A US appeals court has revived a lawsuit against TikTok filed by the mother of a 10-year-old girl who died after participating in a viral “Blackout Challenge” that challenged users of the social media platform to choke themselves until they passed out.
While a federal law generally protects internet companies from lawsuits over content posted by users, the Philadelphia-based 3rd U.S. Circuit Court of Appeals ruled on Tuesday that the law does not prevent Nyla Anderson’s mother from claiming that TikTok’s algorithm recommended her daughter take the challenge.
U.S. Circuit Judge Patty Schwartz, writing for a three-judge panel, said Section 230 of the 1996 Communications Decency Act only immunizes information provided by third parties, not recommendations made by TikTok itself through its platform’s underlying algorithms.
He acknowledged that the decision differs from previous rulings by his court and others, which had held that Section 230 insulates an online platform from liability for failing to prevent users from sending harmful messages to others.
But he said that argument was no longer valid following a US Supreme Court ruling in July that considered whether state laws designed to restrict social media platforms’ power to censor objectionable content infringed on his right to freedom of expression.

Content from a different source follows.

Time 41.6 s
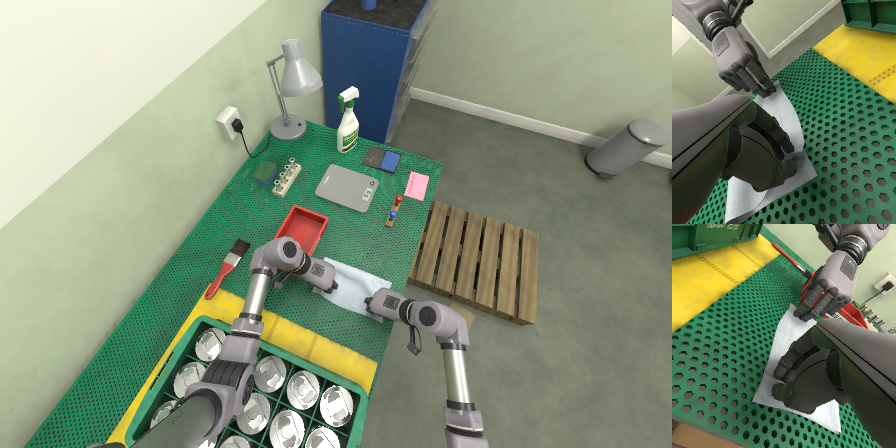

In those cases, the Supreme Court held that the platform’s algorithms reflect “editorial decisions” about “compiling third-party speech in the way it wants.” Under that logic, content curation using algorithms is the company’s own speech, which is not protected by Section 230, Schwartz said.
“TikTok makes choices about the content it recommends and promotes to specific users, and in doing so, it engages in its own first-party speech,” they wrote.

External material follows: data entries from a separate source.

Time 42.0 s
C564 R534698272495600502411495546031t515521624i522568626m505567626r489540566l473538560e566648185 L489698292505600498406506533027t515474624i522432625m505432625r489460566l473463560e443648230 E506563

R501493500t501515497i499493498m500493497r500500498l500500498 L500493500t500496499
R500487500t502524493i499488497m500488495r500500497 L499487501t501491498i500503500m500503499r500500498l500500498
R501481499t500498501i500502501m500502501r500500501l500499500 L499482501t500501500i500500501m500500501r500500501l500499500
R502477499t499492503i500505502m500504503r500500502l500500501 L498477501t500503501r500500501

TikTok did not respond to requests for comment.
Tuesday’s ruling reversed a lower court judge’s decision to dismiss a case filed by Tawaina Anderson against TikTok and its Chinese parent company ByteDance on Section 230 grounds.
He filed the suit in 2021 following the death of his daughter Nailah after she attempted the blackout challenge using a purse strap hanging in her mother’s closet.
“Big Tech has lost its ‘get out of jail free card,'” the mother’s attorney, Jeffrey Goodman, said in a statement.
U.S. Circuit Judge Paul Mattey partially agreed with Tuesday’s ruling, saying TikTok could choose to serve content that appeals to children’s “worst tastes” and “lowest virtues” in a “pursuit of profit above all other values.”
“But he cannot claim immunity that Congress did not grant,” he wrote.
(Except for the headline, this story has not been edited by NDTV staff and is published from a syndicated feed.)